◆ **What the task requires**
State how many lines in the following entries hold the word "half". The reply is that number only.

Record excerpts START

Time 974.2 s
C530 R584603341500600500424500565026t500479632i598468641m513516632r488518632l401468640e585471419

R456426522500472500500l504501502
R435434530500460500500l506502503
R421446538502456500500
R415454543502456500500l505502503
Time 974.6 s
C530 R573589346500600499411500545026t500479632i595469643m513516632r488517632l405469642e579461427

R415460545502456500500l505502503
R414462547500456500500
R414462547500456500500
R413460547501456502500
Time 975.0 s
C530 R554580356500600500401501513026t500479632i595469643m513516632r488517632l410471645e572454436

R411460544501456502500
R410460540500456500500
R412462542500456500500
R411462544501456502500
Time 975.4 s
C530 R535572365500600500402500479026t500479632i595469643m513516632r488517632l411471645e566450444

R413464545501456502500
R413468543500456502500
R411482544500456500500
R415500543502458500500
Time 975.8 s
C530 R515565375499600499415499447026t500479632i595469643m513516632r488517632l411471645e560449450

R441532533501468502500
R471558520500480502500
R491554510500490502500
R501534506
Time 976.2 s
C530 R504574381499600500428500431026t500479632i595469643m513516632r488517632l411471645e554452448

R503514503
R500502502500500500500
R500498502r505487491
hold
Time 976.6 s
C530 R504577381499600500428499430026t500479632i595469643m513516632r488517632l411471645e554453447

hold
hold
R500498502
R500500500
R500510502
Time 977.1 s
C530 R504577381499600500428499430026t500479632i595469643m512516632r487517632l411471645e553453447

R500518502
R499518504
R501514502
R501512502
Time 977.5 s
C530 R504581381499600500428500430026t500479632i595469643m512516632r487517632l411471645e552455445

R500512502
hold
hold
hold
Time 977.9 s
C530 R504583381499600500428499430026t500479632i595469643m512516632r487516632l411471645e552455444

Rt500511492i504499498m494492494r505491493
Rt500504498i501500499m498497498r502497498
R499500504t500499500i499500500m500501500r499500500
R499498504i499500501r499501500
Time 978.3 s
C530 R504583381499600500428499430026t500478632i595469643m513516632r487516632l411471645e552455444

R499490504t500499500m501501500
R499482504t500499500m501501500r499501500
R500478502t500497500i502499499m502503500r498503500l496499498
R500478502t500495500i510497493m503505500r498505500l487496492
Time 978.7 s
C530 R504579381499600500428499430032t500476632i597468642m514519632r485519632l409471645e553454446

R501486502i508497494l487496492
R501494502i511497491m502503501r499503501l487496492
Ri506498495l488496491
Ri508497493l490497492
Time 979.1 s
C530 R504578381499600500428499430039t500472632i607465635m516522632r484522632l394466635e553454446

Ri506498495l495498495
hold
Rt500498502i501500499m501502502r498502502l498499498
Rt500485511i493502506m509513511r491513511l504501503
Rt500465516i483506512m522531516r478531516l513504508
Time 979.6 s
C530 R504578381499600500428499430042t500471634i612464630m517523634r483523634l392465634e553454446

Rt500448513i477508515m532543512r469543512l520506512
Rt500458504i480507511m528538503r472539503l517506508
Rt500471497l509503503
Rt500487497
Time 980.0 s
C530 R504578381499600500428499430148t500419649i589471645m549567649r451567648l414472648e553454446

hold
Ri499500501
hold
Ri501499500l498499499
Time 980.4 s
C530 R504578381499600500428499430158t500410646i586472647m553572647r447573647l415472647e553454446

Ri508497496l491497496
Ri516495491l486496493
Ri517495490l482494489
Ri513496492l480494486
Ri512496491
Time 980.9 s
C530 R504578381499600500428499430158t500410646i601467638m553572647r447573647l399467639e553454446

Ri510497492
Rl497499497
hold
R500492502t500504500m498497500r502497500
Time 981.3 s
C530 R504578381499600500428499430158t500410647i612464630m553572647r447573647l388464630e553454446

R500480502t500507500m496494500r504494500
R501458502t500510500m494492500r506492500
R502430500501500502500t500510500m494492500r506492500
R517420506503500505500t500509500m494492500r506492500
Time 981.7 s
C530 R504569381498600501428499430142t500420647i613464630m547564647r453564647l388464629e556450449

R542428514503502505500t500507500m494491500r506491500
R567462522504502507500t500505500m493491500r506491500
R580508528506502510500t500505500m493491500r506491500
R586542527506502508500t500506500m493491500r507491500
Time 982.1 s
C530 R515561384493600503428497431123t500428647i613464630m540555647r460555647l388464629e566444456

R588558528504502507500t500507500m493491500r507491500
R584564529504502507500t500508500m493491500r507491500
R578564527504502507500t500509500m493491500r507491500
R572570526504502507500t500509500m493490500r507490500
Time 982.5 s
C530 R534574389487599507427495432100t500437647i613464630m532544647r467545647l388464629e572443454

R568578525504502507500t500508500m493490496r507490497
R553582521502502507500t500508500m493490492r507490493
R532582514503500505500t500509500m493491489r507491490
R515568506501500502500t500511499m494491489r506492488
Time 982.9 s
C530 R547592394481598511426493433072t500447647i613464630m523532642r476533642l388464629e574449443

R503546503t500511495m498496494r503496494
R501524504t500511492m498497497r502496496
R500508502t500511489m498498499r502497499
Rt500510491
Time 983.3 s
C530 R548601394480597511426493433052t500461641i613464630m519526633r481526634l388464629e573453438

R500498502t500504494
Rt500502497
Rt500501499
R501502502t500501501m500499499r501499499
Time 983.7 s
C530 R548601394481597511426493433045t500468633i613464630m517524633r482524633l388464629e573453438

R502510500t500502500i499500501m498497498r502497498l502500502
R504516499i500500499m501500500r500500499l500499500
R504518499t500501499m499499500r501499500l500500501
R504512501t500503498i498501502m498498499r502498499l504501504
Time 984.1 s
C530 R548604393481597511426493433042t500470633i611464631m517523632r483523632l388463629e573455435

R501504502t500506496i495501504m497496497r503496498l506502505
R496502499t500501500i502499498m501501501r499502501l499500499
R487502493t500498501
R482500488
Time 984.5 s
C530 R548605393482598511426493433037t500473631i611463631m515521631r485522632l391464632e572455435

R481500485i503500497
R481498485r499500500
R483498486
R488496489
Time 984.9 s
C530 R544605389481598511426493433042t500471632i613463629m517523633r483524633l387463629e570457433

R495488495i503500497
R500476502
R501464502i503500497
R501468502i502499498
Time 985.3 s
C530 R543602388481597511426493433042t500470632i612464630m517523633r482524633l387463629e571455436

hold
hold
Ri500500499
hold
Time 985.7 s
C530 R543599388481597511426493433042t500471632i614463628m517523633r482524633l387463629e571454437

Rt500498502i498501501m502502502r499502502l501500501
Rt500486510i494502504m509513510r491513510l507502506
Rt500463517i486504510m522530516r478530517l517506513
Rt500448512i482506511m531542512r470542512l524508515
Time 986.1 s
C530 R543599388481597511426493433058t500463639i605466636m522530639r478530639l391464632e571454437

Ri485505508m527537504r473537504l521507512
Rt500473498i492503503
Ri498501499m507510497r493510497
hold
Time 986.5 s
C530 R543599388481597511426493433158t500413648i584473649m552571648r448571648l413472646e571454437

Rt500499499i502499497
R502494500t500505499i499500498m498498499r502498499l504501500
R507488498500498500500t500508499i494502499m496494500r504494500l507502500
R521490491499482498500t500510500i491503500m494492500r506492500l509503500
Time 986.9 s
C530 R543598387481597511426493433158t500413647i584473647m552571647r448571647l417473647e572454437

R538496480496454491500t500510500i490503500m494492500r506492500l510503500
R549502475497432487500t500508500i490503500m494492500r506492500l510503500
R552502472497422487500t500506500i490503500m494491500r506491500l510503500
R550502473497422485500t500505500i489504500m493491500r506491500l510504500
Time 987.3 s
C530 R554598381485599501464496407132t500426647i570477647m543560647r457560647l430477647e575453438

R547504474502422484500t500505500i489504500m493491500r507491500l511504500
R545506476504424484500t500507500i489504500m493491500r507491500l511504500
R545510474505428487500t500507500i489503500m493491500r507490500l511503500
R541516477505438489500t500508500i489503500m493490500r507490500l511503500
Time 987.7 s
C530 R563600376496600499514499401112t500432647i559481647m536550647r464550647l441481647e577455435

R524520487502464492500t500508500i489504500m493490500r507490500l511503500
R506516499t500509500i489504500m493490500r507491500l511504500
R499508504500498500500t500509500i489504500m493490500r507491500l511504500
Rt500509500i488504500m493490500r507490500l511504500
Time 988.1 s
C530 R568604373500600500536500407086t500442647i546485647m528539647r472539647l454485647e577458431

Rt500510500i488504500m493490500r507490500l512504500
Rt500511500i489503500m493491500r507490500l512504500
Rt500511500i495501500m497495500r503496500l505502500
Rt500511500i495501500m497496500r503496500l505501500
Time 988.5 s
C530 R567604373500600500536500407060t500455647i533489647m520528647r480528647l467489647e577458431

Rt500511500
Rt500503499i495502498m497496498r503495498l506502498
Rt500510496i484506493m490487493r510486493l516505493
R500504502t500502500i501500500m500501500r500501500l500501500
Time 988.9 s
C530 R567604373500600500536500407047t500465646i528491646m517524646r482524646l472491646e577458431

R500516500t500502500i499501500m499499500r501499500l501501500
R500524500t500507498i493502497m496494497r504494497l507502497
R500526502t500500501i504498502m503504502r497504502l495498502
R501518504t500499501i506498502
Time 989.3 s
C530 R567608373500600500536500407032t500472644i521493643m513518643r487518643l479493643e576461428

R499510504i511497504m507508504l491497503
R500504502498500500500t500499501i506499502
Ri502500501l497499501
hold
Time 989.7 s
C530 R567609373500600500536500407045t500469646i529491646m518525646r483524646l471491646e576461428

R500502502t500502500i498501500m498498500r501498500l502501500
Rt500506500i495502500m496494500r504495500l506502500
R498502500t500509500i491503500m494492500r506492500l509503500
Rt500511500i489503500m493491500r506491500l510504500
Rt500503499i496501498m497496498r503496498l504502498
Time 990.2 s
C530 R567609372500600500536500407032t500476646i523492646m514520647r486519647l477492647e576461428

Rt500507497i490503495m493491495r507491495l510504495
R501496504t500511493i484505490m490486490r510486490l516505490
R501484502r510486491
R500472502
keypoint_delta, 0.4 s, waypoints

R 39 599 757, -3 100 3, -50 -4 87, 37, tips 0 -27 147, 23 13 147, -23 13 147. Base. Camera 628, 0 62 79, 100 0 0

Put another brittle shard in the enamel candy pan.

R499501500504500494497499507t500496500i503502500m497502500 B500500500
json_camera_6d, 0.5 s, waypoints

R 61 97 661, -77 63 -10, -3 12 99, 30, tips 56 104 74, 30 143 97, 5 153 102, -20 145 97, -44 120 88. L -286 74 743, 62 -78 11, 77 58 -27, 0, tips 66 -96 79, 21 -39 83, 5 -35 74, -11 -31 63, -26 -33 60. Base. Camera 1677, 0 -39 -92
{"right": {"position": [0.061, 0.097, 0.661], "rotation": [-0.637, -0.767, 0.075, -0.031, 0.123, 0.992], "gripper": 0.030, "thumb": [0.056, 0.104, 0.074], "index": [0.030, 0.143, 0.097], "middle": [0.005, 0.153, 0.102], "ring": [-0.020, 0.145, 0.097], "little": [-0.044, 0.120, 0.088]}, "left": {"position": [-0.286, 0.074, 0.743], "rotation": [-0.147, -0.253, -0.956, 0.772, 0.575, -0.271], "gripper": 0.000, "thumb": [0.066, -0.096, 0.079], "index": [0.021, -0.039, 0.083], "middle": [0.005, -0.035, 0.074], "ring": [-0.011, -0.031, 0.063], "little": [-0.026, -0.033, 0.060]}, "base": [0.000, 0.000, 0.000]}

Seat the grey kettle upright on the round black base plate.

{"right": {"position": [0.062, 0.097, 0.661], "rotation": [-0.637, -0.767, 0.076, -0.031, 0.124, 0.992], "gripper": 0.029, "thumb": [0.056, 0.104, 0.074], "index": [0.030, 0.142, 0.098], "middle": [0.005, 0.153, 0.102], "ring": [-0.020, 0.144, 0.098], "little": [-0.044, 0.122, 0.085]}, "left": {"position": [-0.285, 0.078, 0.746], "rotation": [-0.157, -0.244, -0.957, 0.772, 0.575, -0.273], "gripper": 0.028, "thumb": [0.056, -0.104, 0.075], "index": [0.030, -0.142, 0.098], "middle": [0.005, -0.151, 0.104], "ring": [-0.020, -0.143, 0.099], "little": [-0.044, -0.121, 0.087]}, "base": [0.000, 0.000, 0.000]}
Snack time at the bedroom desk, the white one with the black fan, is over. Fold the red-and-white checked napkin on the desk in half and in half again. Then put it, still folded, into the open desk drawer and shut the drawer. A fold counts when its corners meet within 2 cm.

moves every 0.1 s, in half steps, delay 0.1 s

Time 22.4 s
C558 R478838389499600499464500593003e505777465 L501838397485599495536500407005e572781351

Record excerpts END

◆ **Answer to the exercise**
2